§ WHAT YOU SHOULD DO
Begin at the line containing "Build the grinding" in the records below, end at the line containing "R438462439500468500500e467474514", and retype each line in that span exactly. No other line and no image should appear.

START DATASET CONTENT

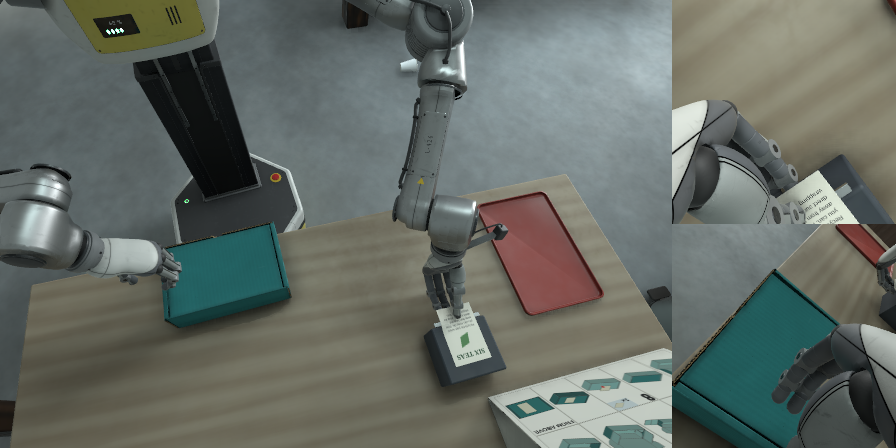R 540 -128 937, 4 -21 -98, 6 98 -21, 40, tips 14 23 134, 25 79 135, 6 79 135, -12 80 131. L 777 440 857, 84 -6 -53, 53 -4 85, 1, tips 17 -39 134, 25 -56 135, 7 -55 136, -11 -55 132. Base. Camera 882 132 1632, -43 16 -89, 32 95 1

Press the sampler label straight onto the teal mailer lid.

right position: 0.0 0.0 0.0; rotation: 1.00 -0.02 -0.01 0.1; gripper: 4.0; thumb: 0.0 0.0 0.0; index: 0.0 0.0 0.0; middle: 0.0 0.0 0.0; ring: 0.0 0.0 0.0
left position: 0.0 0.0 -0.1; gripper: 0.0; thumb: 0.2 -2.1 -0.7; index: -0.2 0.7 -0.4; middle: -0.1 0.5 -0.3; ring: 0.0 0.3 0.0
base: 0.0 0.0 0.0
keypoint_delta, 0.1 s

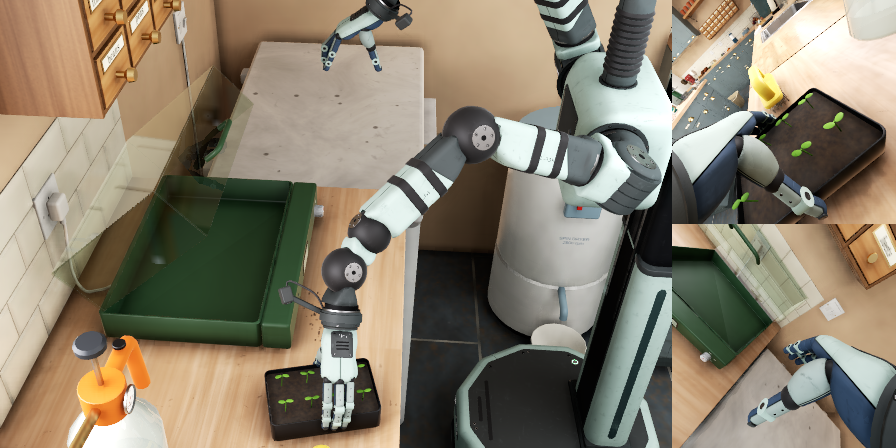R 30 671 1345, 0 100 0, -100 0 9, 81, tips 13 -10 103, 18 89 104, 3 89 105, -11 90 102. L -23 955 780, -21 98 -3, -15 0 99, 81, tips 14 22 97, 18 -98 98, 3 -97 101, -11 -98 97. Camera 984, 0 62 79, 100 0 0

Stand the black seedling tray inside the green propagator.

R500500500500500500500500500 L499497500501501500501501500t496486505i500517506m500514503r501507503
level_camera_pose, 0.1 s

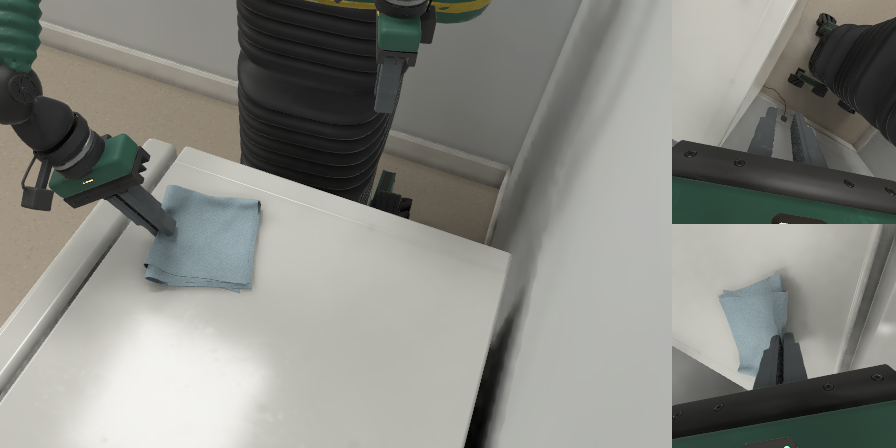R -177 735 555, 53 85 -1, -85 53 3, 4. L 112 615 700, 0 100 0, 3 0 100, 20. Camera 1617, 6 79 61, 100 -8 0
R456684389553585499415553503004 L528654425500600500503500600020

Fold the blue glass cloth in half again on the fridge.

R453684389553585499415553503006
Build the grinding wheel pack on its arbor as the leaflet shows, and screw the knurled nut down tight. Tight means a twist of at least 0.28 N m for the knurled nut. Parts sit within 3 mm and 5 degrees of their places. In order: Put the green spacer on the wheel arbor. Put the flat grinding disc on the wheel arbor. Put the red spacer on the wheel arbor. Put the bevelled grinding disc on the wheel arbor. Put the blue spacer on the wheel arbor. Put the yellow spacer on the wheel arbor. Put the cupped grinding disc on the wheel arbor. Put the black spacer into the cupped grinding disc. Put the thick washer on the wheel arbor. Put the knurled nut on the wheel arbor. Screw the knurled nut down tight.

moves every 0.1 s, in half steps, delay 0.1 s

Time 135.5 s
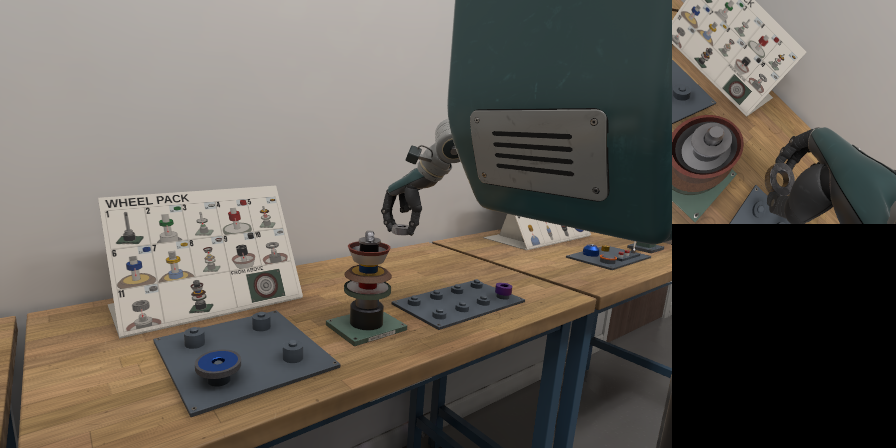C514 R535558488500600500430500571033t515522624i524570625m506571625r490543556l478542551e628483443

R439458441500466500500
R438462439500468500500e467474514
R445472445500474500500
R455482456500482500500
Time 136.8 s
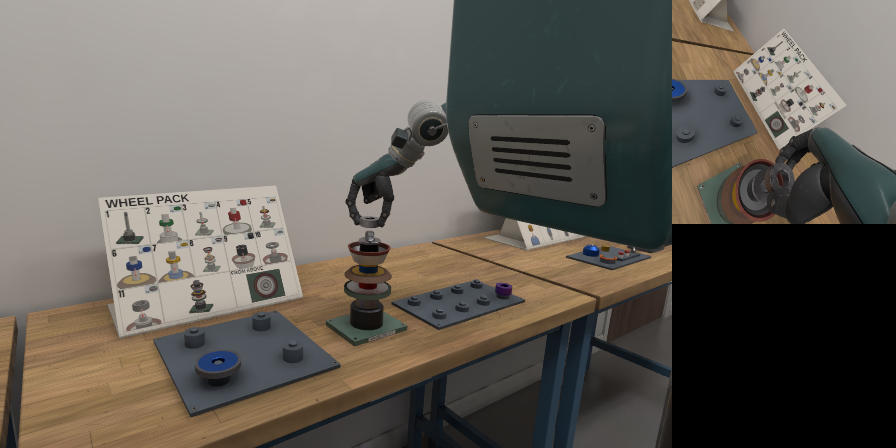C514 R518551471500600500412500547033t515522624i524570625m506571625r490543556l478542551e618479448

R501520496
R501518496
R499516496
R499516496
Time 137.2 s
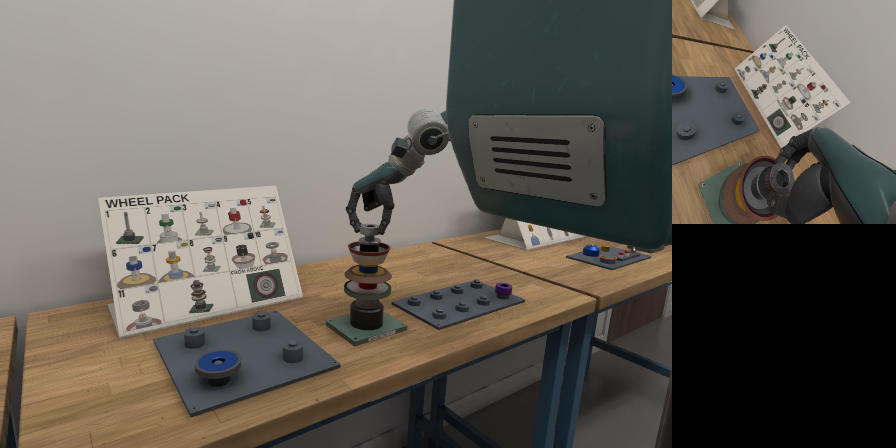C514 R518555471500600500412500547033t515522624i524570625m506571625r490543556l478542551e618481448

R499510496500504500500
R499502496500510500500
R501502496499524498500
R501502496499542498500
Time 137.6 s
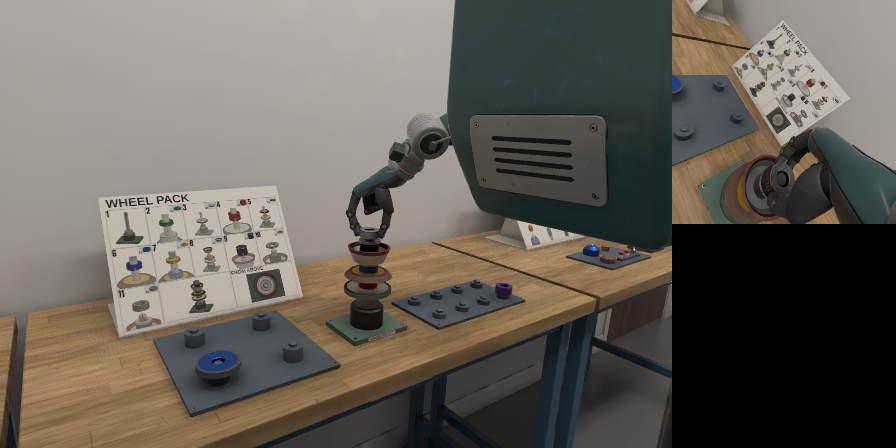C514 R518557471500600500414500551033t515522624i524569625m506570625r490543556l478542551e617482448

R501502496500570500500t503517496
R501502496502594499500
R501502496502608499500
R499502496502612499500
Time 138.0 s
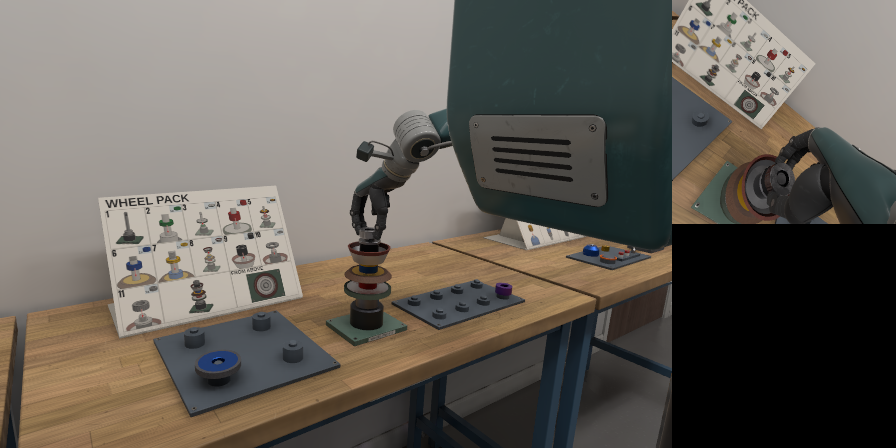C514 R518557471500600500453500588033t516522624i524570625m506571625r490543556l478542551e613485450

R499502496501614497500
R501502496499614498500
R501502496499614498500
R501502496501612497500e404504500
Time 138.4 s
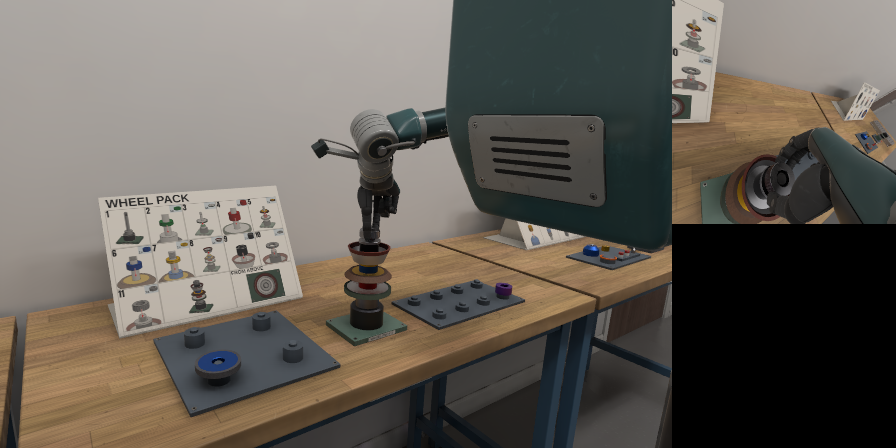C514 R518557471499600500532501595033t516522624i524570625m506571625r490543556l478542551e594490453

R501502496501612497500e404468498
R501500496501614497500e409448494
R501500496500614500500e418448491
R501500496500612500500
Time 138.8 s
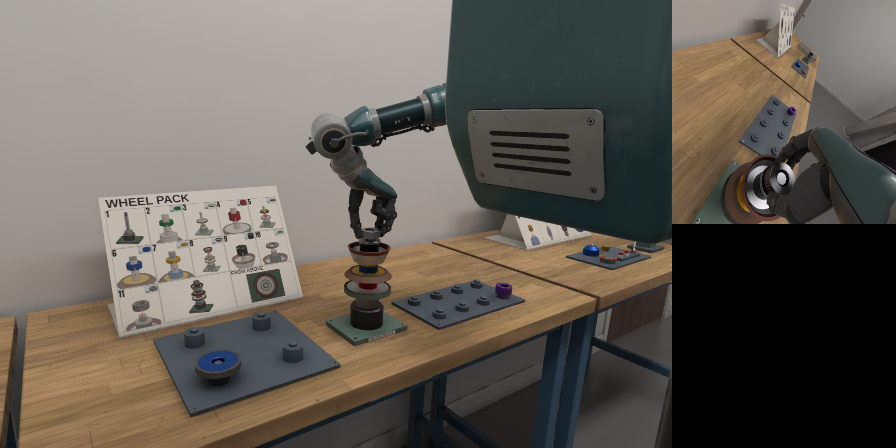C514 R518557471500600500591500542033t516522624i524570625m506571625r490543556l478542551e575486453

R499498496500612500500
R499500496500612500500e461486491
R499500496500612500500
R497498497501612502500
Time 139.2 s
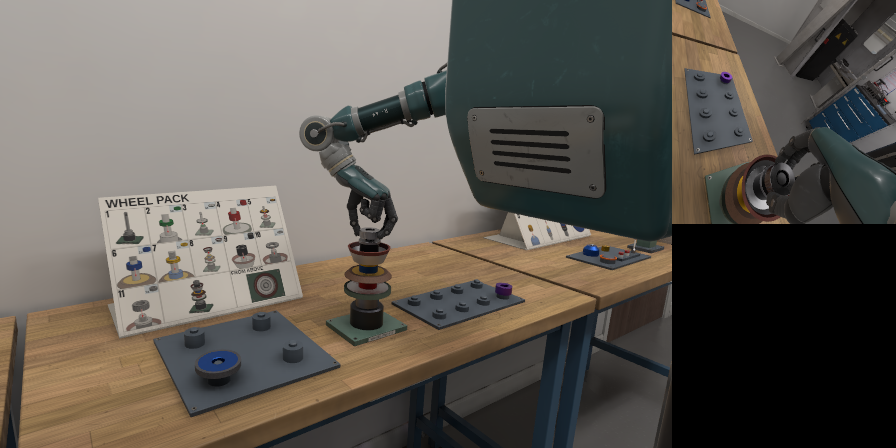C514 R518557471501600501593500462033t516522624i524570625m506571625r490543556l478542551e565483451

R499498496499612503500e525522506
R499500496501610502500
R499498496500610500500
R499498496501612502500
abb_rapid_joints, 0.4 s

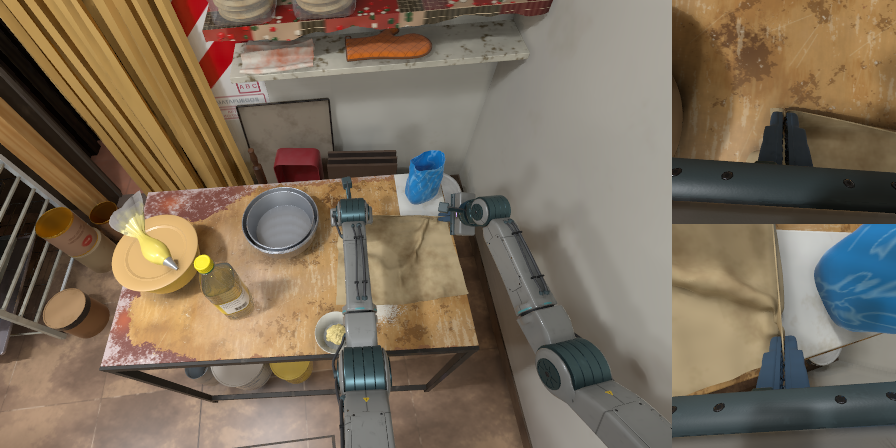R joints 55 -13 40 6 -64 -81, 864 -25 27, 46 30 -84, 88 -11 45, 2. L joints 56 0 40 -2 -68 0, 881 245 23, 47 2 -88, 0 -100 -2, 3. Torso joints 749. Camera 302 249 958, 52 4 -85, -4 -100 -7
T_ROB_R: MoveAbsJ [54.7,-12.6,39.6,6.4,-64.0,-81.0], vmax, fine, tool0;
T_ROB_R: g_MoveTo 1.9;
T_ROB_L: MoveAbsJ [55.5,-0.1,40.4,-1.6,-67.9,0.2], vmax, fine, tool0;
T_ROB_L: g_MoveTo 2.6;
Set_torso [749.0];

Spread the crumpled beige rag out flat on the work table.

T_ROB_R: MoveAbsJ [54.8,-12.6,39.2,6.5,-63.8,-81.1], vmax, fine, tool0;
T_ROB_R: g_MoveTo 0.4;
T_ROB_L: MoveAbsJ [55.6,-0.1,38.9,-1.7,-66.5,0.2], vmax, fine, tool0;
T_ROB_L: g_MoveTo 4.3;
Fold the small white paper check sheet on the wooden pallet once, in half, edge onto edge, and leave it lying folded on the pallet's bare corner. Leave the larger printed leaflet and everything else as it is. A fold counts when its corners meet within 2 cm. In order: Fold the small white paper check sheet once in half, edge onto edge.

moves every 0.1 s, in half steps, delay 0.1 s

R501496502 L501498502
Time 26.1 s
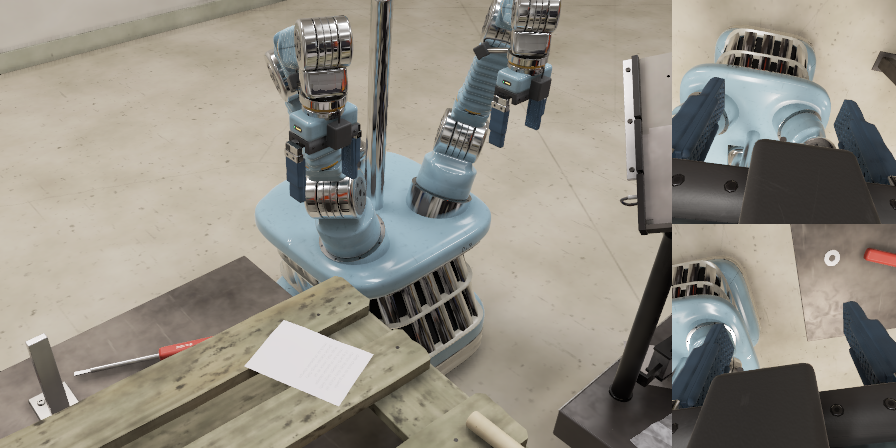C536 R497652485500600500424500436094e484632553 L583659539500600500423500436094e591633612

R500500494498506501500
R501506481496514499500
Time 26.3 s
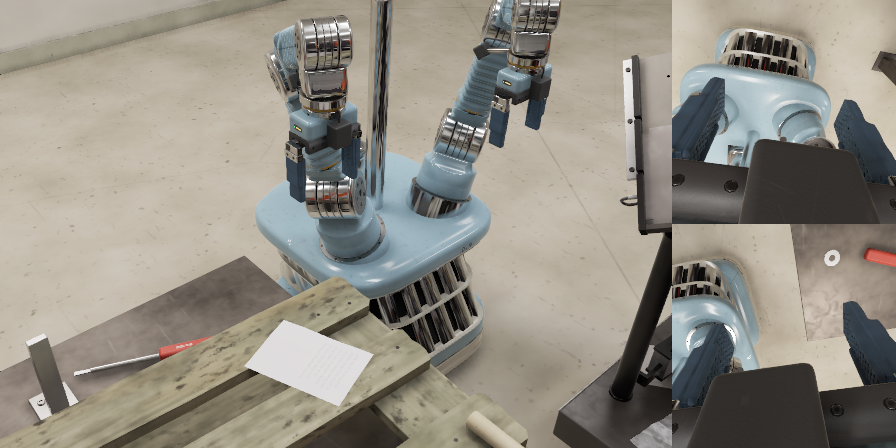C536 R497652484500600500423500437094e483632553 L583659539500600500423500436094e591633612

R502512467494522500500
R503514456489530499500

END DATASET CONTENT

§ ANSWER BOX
Build the grinding wheel pack on its arbor as the leaflet shows, and screw the knurled nut down tight. Tight means a twist of at least 0.28 N m for the knurled nut. Parts sit within 3 mm and 5 degrees of their places. In order: Put the green spacer on the wheel arbor. Put the flat grinding disc on the wheel arbor. Put the red spacer on the wheel arbor. Put the bevelled grinding disc on the wheel arbor. Put the blue spacer on the wheel arbor. Put the yellow spacer on the wheel arbor. Put the cupped grinding disc on the wheel arbor. Put the black spacer into the cupped grinding disc. Put the thick washer on the wheel arbor. Put the knurled nut on the wheel arbor. Screw the knurled nut down tight.

moves every 0.1 s, in half steps, delay 0.1 s

Time 135.5 s
C514 R535558488500600500430500571033t515522624i524570625m506571625r490543556l478542551e628483443

R439458441500466500500
R438462439500468500500e467474514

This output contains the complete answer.